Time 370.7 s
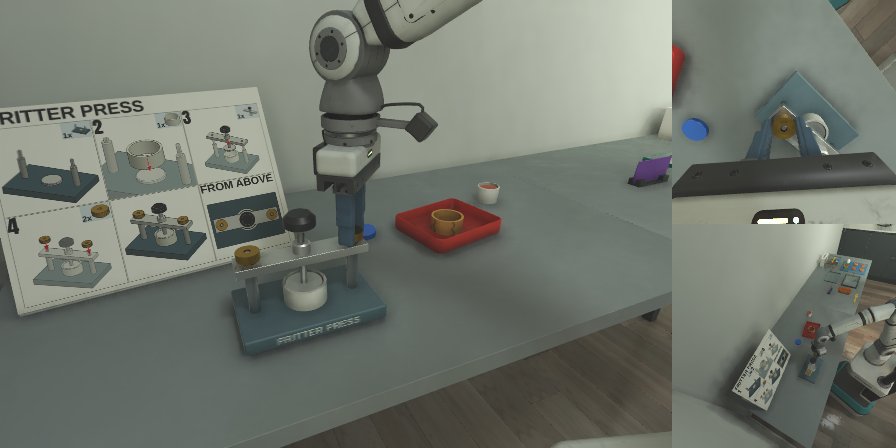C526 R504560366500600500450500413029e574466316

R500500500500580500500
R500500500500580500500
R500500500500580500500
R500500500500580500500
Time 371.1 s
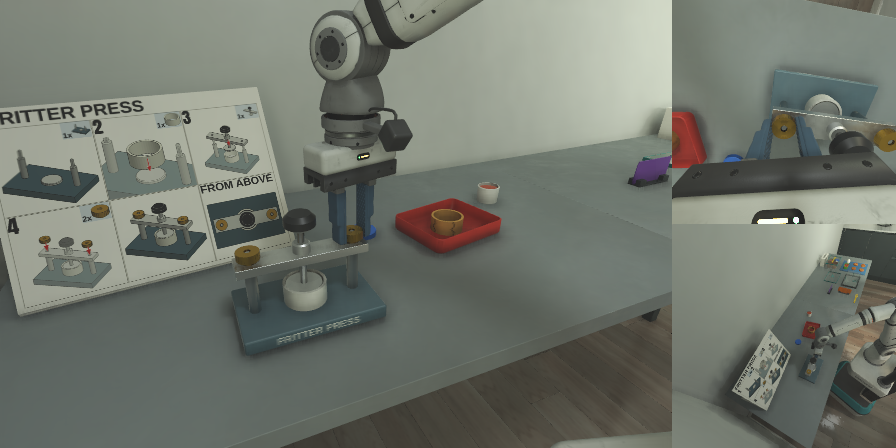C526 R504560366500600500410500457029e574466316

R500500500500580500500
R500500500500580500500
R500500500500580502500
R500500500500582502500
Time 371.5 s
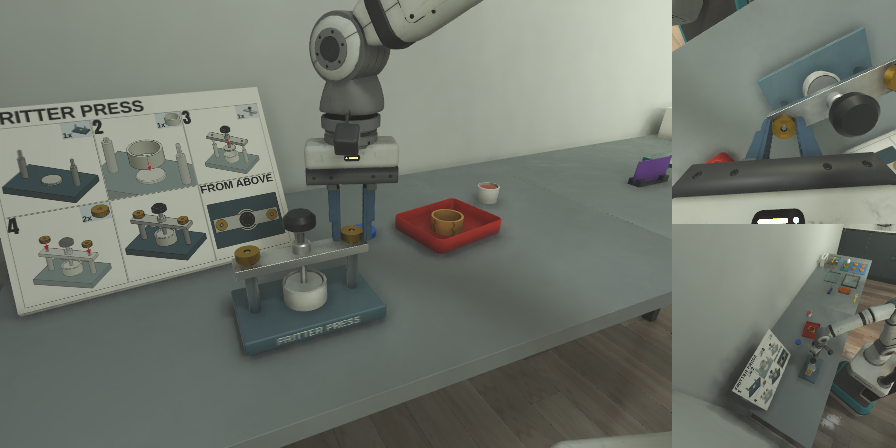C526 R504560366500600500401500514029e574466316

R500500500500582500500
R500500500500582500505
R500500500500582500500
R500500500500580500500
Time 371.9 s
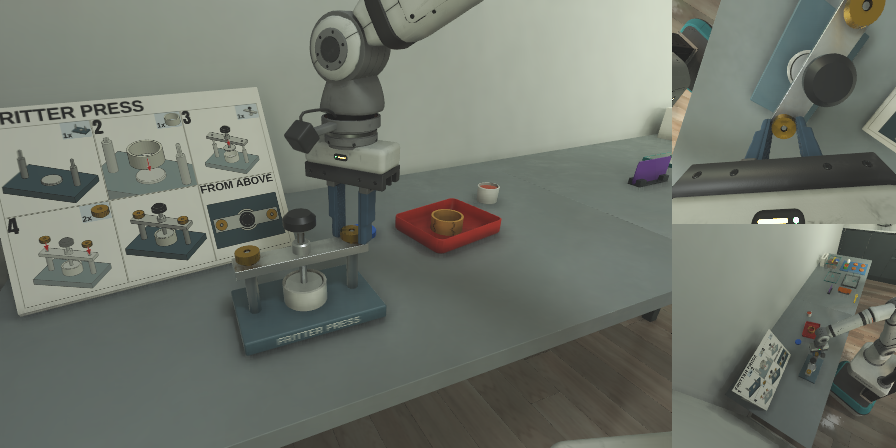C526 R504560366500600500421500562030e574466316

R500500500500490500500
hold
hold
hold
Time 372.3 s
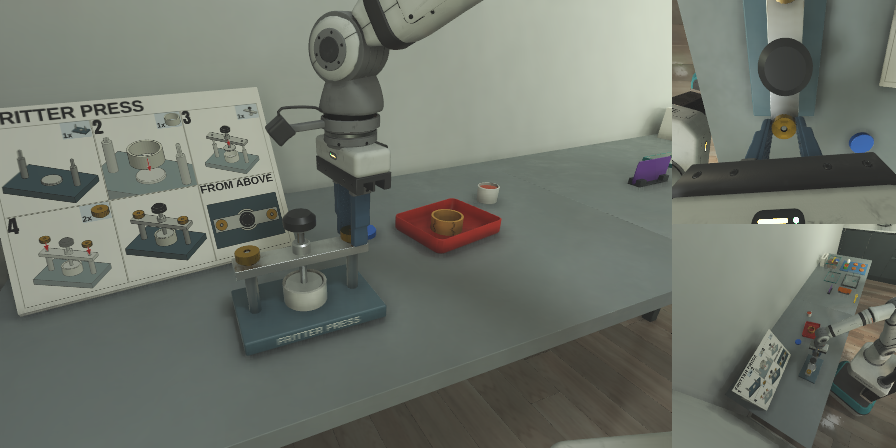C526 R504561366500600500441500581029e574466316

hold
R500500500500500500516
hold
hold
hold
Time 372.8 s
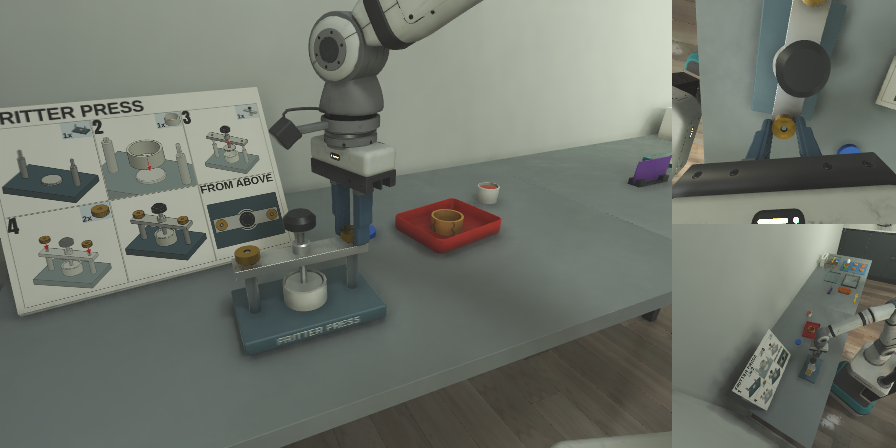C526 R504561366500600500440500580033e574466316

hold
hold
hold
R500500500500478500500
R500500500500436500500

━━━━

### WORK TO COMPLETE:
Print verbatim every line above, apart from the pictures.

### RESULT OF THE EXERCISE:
Time 370.7 s
C526 R504560366500600500450500413029e574466316

R500500500500580500500
R500500500500580500500
R500500500500580500500
R500500500500580500500
Time 371.1 s
C526 R504560366500600500410500457029e574466316

R500500500500580500500
R500500500500580500500
R500500500500580502500
R500500500500582502500
Time 371.5 s
C526 R504560366500600500401500514029e574466316

R500500500500582500500
R500500500500582500505
R500500500500582500500
R500500500500580500500
Time 371.9 s
C526 R504560366500600500421500562030e574466316

R500500500500490500500
hold
hold
hold
Time 372.3 s
C526 R504561366500600500441500581029e574466316

hold
R500500500500500500516
hold
hold
hold
Time 372.8 s
C526 R504561366500600500440500580033e574466316

hold
hold
hold
R500500500500478500500
R500500500500436500500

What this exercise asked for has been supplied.